Maria Vazquez, student advocate and principal of Dr. Owen Lloyd Knox Elementary School, described some significant issues regarding her students’ accessibility to college, including financial disparities and technology access. Although many issues involving elementary education are not connected to the College Board, they affect students later when they want to pursue higher education.

“Funding in urban city schools is much less than in a school in a suburban city. Our schools do not have the money to offer enriching programs, quality after-school programs, and well-prepared teachers,” Vazquez said.

One of the issues that Vazquez has been working to resolve is the issue of students not retaining the information they learn. She works to resolve the issue by holding teachers accountable.

“[It is] shifting the focus from the teaching to the learning… where before the teachers used to say, ‘Oh, I taught that, if they don’t learn, it’s not my problem,'” Vazquez said. “It has to be our problem; if the students don’t learn, we have to make sure that the learning is transferring.”

Vasquez has also dealt with the Achievement Gap and how it has been used to make minority and low-income students believe that there is something wrong with them. 

“It is the school system that is bringing our communities down, and not our families, because even though they [the parents] are illiterate, they still find ways for the kids to come to school, and they want them to learn; what parent doesn’t want their child to learn? I haven’t met one yet,” Vazquez said. 

Vazquez also said that she raises awareness about the importance of college to students and their families, providing as much information as possible.

“One thing we do is talk about college. We put little things like banners in the auditoriums and have a college week, or wear your favorite college shirt on Fridays. We have the teachers share what college they went to and immerse that conversation here at the school site because if they’re first-generation students, they don’t know what’s out there. So we need to tell them, and the parents as well,” Vazquez said. 

There are also people providing information to families within Carlmont’s grounds.

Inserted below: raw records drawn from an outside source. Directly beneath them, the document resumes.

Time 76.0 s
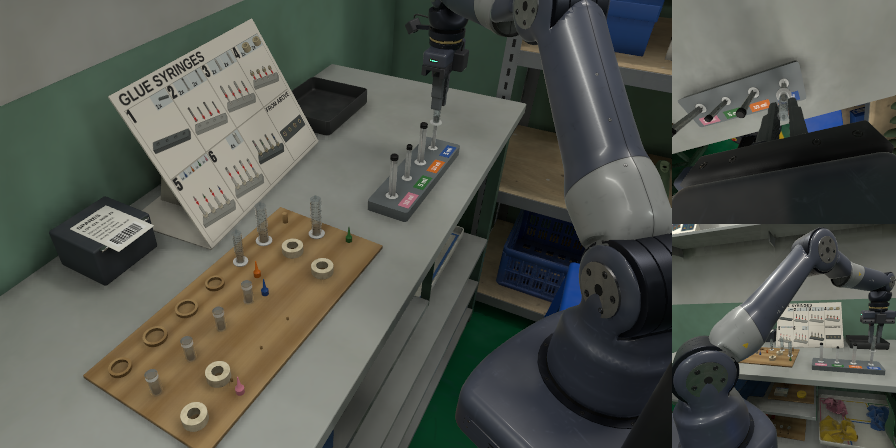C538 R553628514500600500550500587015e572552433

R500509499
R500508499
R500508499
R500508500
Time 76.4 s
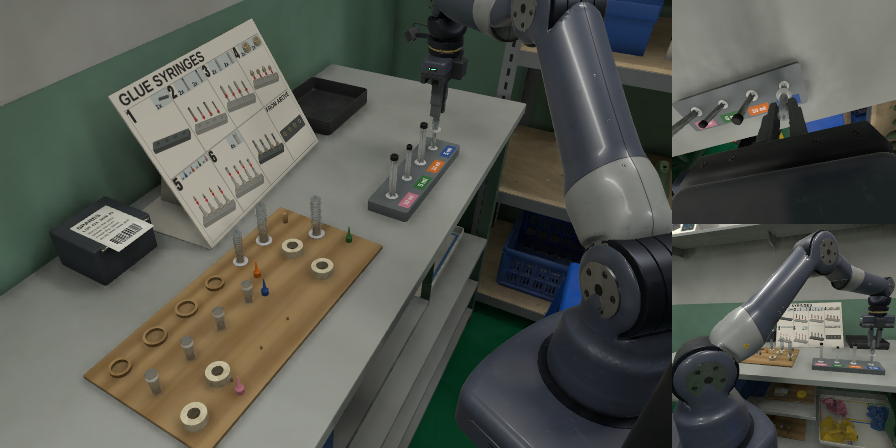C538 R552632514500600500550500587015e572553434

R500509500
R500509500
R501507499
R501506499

Katherine Ortiz is Carlmont’s AP coordinator and English Learner Advisory Committee (ELAC) parent coordinator; she spends a large part of her day providing information to anyone who asks for it.

“One of the big things about access to education has to do with making sure everybody has the proper information because a lot of families aren’t aware. Everyone’s parents want their kids to go to college, and it’s important that we share resources within the community,” Ortiz said.

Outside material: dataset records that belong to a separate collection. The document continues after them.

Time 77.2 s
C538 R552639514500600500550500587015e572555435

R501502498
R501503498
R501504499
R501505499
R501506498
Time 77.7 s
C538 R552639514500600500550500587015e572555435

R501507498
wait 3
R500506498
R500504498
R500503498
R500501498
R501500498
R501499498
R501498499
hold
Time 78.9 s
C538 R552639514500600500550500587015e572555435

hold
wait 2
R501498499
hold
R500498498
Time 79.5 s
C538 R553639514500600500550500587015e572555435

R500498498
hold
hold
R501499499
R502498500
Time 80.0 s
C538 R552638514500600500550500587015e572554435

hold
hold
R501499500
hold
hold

Although providing information has been necessary to improve education access, other barriers that block access to education are a bit harder to fix. One of these significant barriers involves access to technology. 

In Silicon Valley, access to technology is not a massive issue, as a majority of students in the area have stable access to an internet connection. If students don’t, most districts have a surplus of technology to hand out to students. However, at Dr. Owen Lloyd Knox Elementary School, there isn’t enough funding within the school or district to provide adequate technology, an issue exacerbated by the COVID-19 pandemic and a new dependency on online learning.

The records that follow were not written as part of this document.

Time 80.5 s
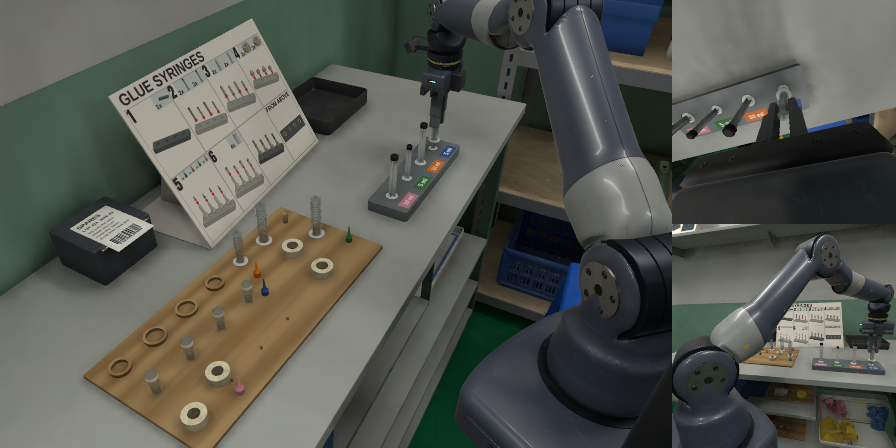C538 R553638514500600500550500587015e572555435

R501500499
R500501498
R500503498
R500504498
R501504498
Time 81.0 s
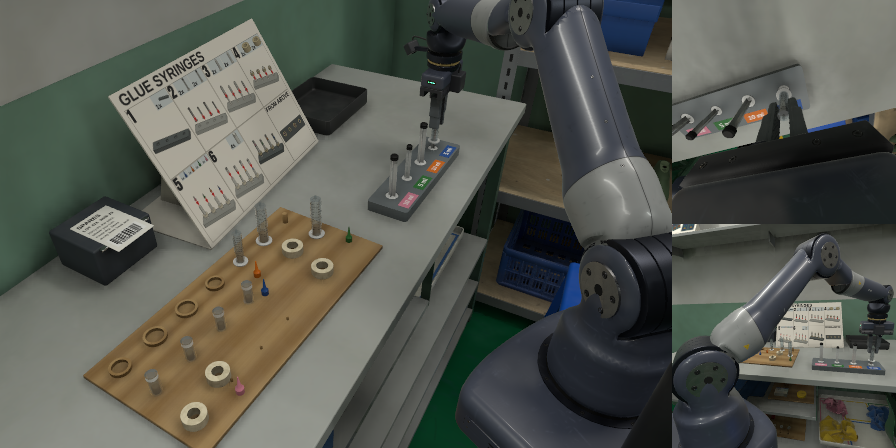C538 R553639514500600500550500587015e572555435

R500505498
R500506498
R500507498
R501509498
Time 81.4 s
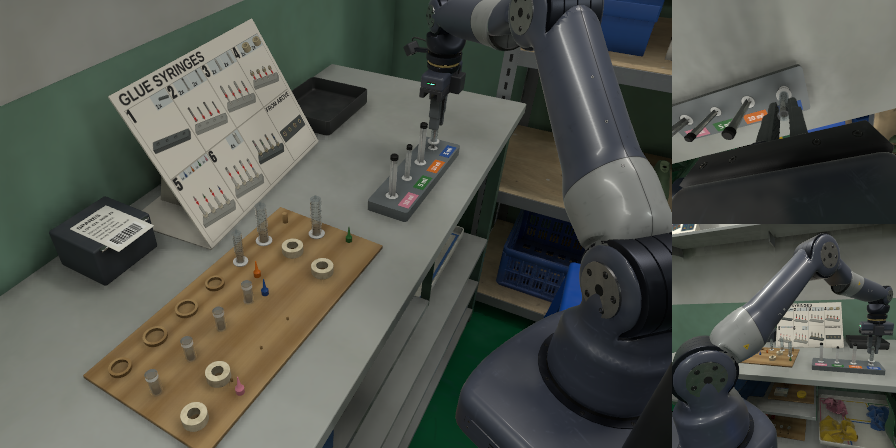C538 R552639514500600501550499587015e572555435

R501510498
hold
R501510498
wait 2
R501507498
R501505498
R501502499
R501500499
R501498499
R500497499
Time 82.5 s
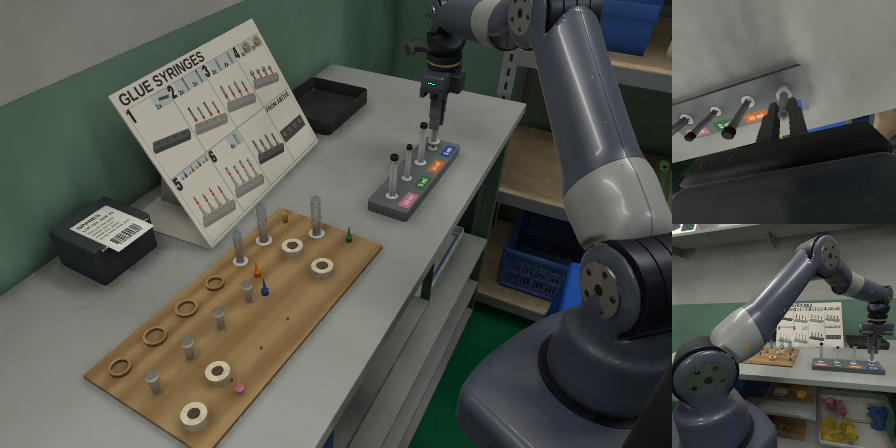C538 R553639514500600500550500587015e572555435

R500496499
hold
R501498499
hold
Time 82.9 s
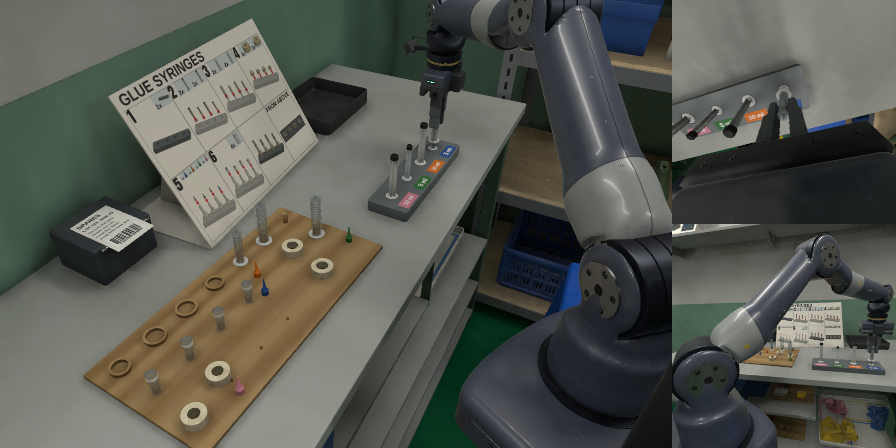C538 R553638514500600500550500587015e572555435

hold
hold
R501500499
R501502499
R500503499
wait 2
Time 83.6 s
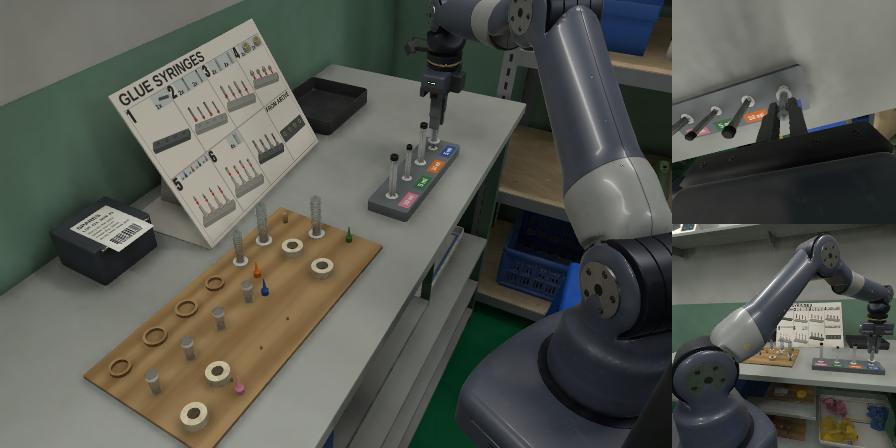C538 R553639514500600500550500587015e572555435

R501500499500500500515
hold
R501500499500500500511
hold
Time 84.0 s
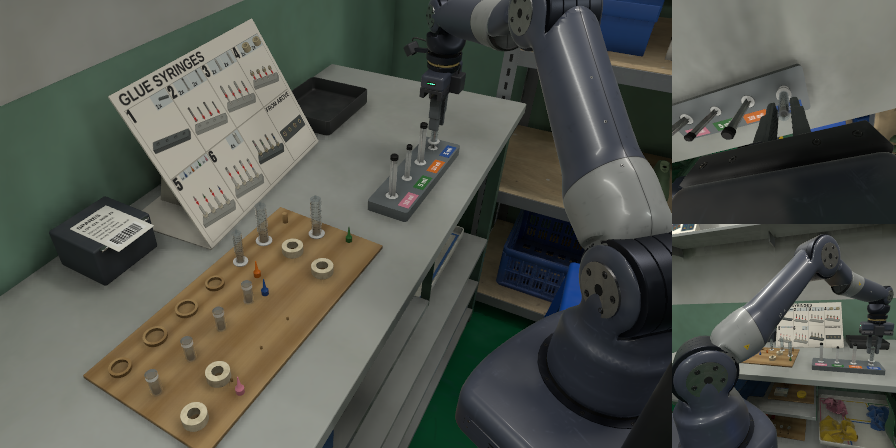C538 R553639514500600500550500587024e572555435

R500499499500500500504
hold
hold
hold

From the College Board’s founding 120 years ago, society has changed regarding education, and the College Board adapted its services with it. 

Currently, due to the COVID-19 pandemic, online learning and reliance on technology have already changed the College Boards’ typical operations. The AP and SAT testing are changing due to the pandemic, and many colleges are not requiring the SAT for college admissions. At this point, it is unclear how the College Board will adopt future testing practices.

For Vazquez, she has started to notice a shift in how educational leaders view minority issues and is excited to see that change continue to grow.

“Leaders are looking and saying, this curriculum is not working for our minorities, which I’m happy to hear because it’s not, and the teachers, which are the practitioners, have been voicing that for years,” Vazquez said.